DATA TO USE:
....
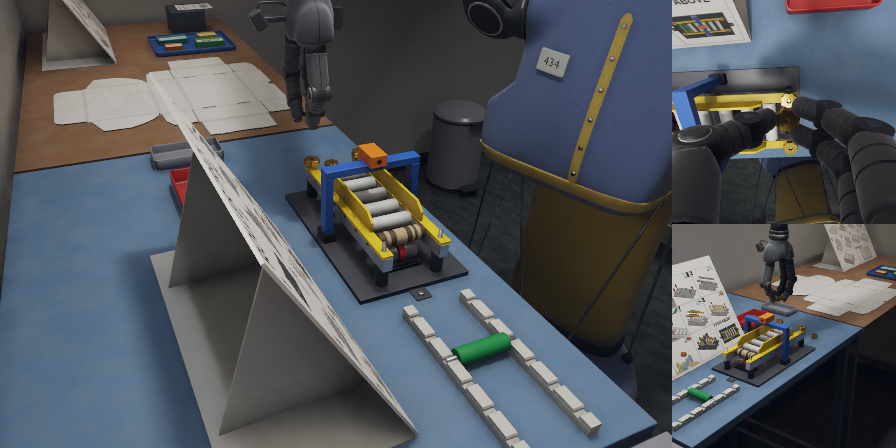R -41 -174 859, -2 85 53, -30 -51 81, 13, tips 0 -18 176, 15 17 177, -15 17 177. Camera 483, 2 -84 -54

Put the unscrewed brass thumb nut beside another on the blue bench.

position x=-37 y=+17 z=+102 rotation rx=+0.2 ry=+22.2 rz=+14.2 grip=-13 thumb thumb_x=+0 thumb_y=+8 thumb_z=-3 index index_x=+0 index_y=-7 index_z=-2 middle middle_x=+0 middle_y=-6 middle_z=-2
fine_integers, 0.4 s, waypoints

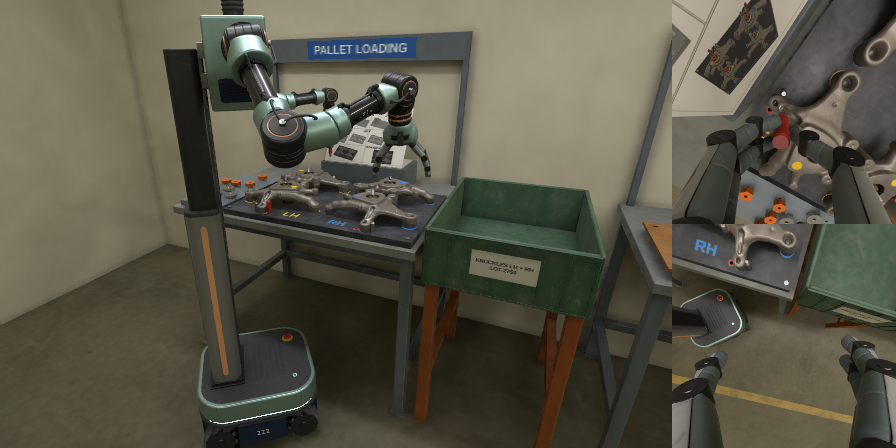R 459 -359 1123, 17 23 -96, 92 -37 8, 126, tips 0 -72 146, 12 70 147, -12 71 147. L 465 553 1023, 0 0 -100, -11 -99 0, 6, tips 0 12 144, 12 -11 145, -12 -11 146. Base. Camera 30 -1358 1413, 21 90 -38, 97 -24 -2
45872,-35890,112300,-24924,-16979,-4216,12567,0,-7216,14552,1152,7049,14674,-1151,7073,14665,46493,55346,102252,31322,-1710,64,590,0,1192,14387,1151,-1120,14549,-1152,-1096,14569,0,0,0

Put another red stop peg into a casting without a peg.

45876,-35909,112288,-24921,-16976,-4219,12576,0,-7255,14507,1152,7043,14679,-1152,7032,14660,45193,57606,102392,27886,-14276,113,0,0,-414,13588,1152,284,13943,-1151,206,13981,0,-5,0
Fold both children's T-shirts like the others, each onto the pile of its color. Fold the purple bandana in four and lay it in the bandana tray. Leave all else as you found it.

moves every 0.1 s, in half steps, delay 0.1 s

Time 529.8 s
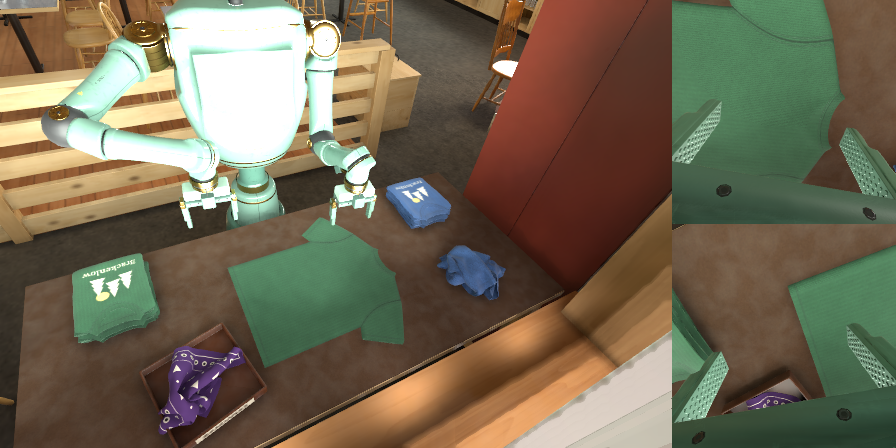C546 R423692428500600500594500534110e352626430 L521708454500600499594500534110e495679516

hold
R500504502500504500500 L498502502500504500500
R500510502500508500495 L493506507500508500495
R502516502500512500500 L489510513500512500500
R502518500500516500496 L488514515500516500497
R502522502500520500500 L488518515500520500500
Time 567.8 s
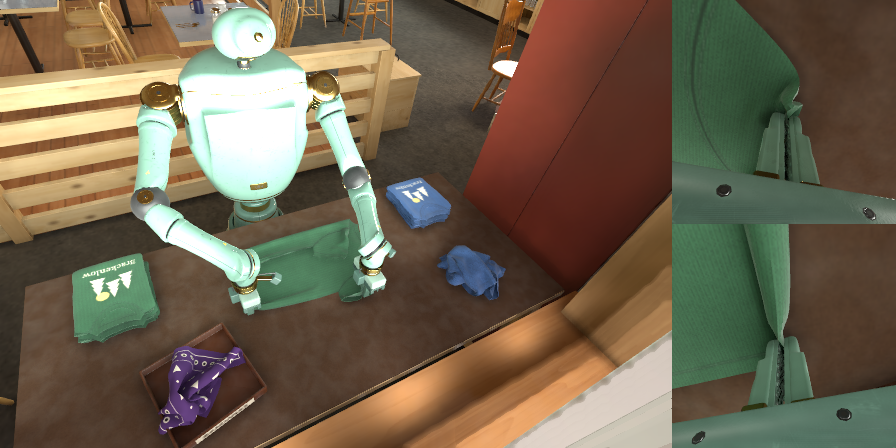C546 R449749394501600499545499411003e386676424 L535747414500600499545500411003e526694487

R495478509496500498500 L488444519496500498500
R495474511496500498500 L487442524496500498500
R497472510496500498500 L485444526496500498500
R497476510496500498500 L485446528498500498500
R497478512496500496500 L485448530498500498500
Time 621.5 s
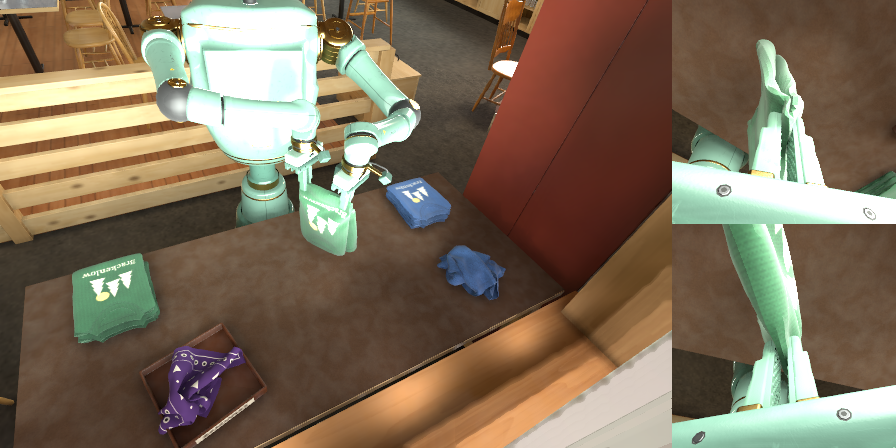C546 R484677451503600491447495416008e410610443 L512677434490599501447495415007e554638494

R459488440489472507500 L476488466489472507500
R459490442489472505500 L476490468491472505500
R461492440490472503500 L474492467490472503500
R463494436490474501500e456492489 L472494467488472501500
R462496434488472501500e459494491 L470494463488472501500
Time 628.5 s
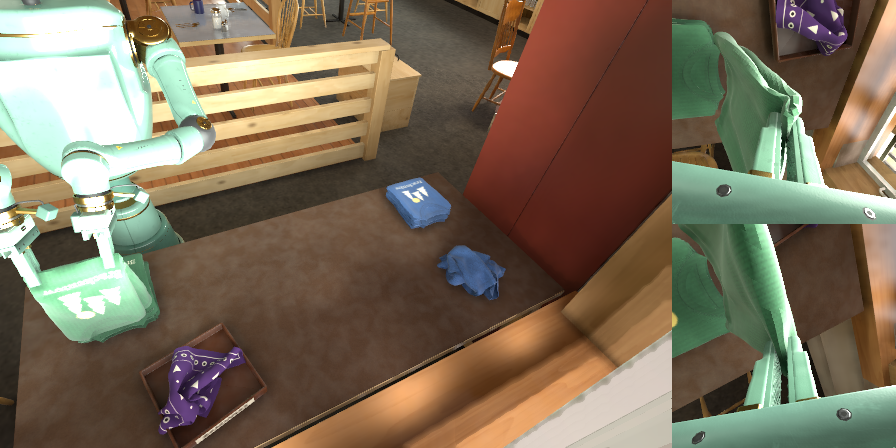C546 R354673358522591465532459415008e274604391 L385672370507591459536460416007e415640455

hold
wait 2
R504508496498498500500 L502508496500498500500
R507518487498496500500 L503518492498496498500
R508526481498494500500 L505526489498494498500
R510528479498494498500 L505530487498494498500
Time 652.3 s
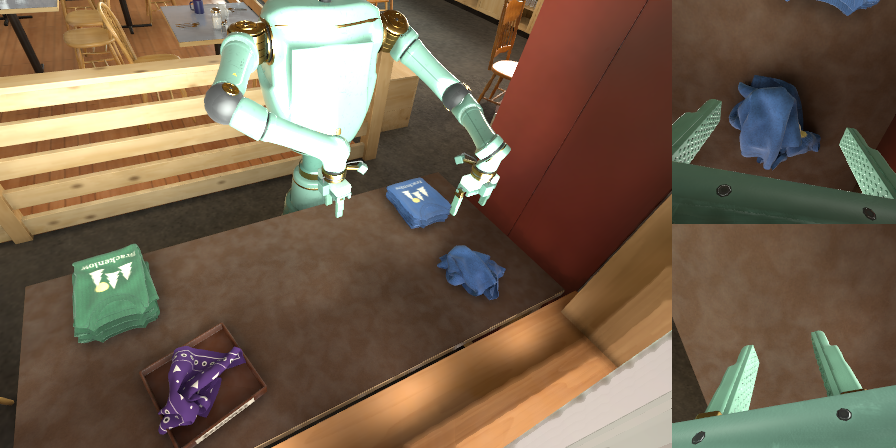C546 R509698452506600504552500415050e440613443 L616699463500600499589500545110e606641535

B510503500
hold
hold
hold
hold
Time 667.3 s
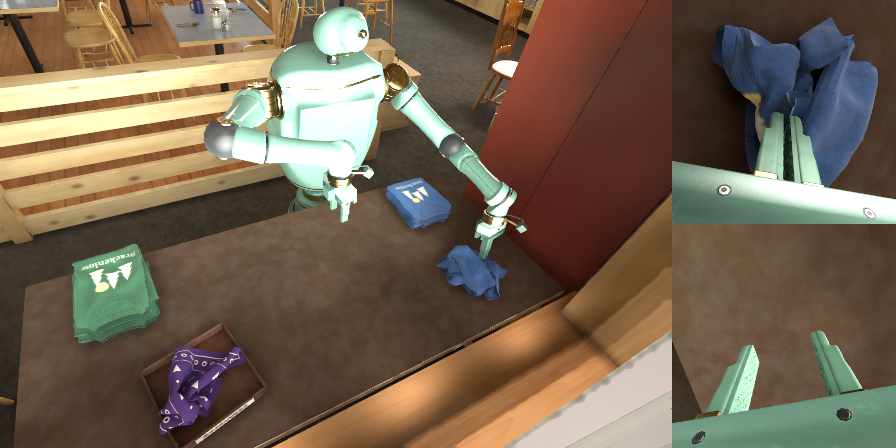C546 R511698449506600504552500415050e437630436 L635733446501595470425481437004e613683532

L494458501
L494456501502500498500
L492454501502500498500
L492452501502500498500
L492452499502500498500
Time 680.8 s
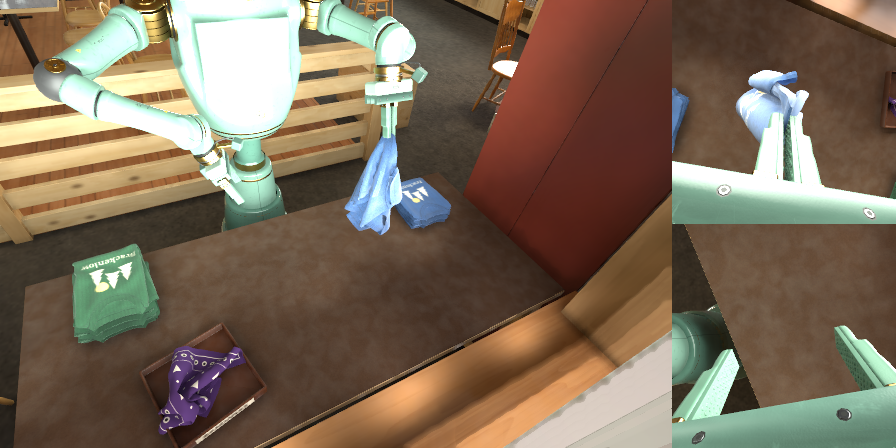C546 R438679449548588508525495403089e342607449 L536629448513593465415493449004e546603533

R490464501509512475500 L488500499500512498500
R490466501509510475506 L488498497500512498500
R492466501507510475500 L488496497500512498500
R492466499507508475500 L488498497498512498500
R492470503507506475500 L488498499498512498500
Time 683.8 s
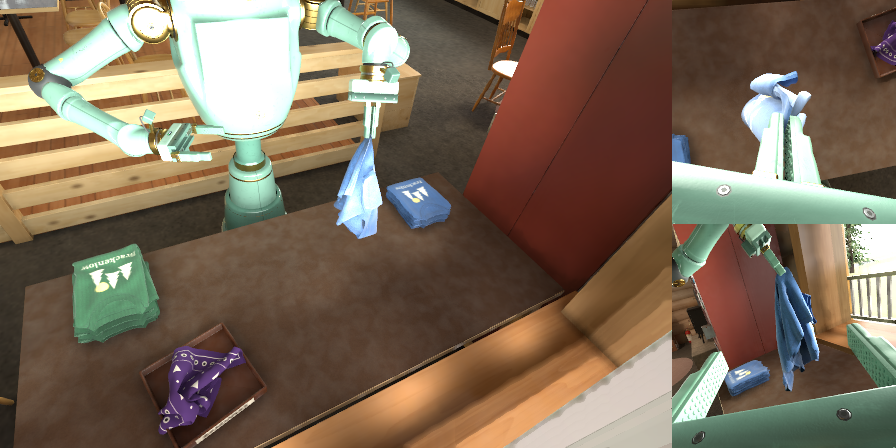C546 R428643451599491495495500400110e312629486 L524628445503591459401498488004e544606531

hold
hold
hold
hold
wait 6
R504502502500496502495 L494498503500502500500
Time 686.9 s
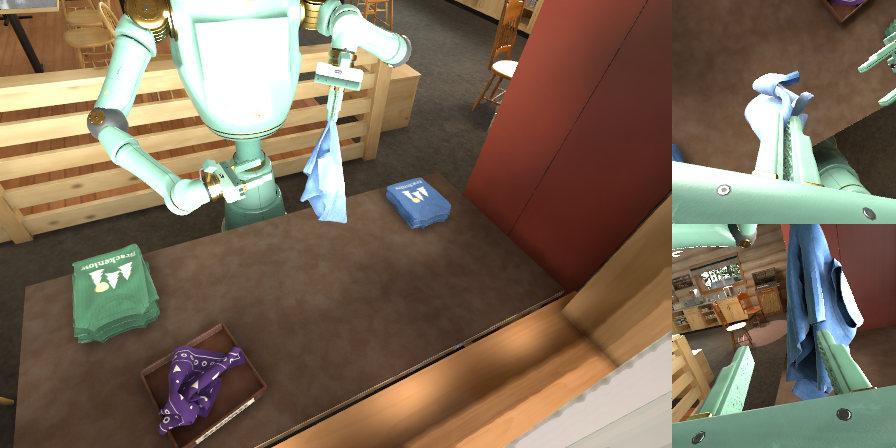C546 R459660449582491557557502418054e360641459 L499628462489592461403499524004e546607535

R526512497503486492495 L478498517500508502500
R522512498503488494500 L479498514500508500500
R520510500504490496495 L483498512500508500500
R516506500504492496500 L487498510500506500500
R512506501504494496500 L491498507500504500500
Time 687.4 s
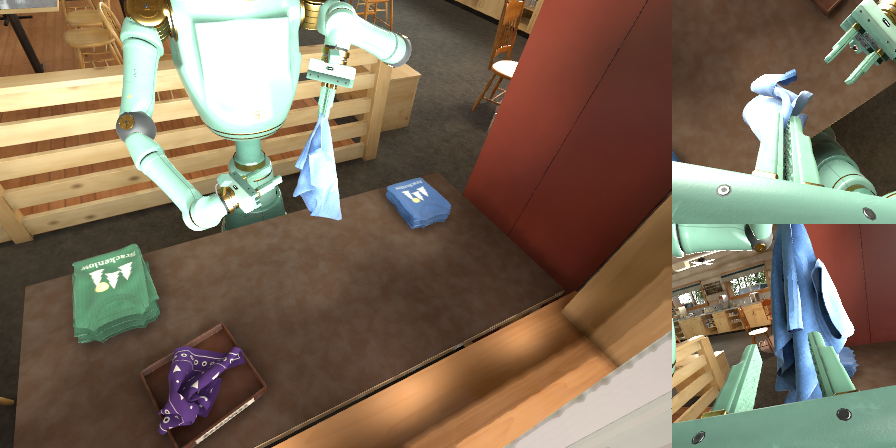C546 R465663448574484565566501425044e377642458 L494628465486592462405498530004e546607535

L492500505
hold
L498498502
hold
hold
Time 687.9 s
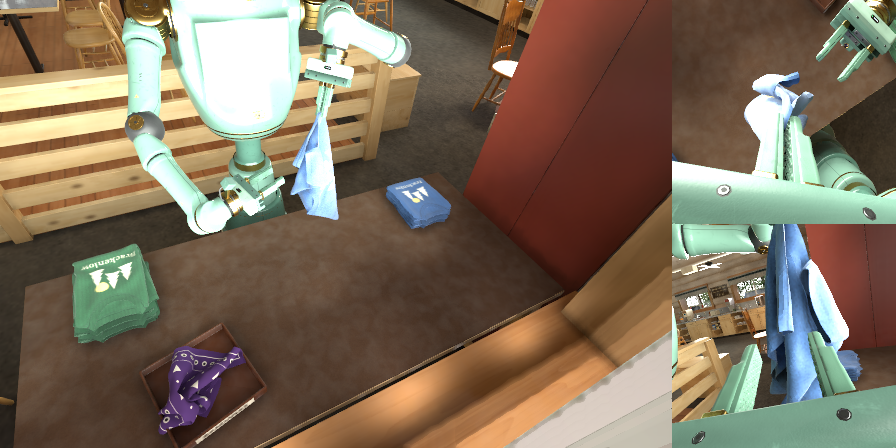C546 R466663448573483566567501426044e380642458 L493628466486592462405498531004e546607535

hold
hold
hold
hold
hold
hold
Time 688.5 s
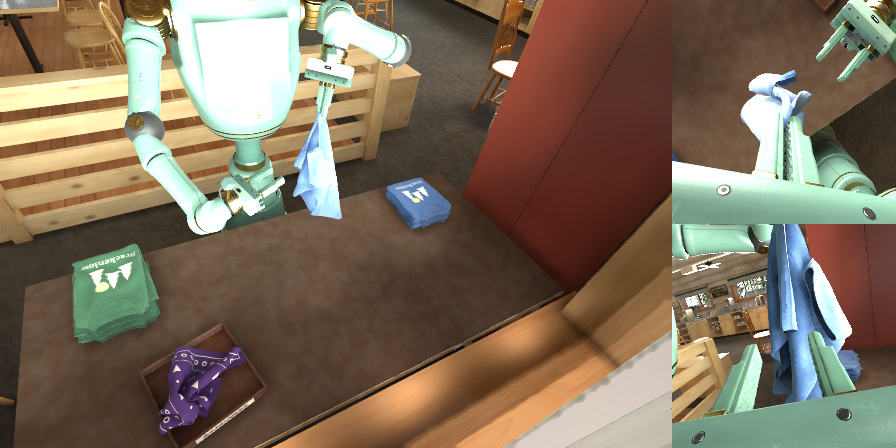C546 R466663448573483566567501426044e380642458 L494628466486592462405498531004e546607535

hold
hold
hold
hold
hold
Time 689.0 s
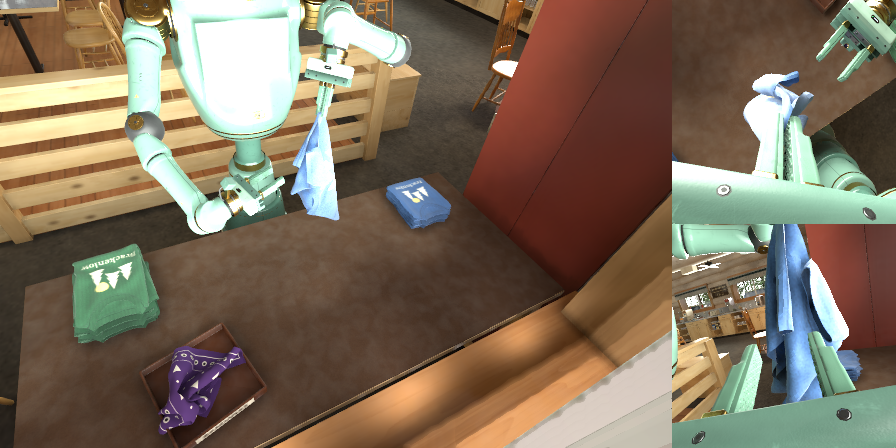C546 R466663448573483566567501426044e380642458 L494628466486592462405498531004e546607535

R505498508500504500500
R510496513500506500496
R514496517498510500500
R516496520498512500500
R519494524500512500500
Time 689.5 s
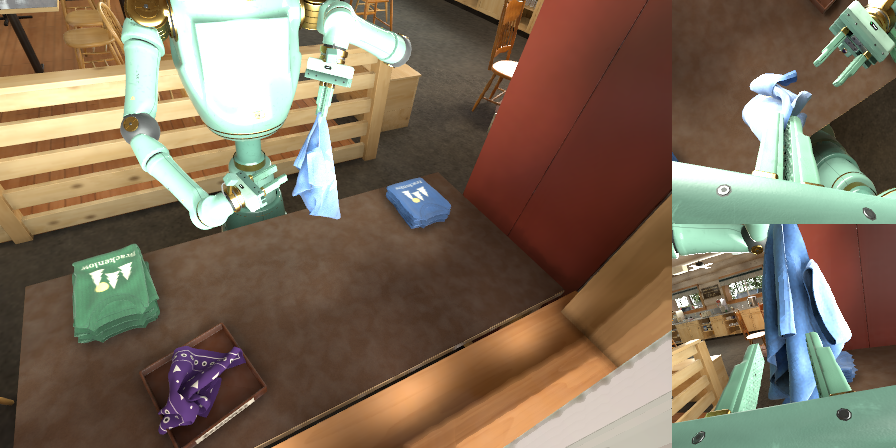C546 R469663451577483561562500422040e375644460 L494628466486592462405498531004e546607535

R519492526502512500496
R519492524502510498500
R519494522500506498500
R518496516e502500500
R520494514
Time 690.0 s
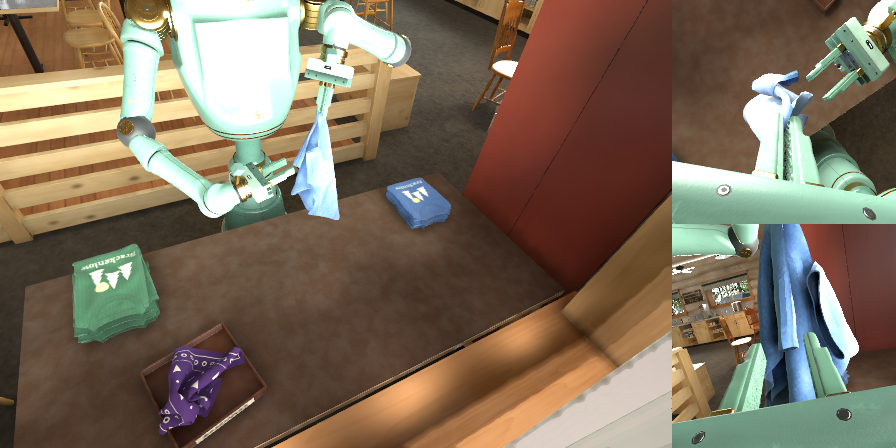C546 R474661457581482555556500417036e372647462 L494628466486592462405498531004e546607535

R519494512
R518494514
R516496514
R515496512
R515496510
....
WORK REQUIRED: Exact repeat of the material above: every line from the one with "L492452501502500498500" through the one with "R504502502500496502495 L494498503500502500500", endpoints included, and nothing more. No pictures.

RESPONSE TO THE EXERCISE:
L492452501502500498500
L492452499502500498500
Time 680.8 s
C546 R438679449548588508525495403089e342607449 L536629448513593465415493449004e546603533

R490464501509512475500 L488500499500512498500
R490466501509510475506 L488498497500512498500
R492466501507510475500 L488496497500512498500
R492466499507508475500 L488498497498512498500
R492470503507506475500 L488498499498512498500
Time 683.8 s
C546 R428643451599491495495500400110e312629486 L524628445503591459401498488004e544606531

hold
hold
hold
hold
wait 6
R504502502500496502495 L494498503500502500500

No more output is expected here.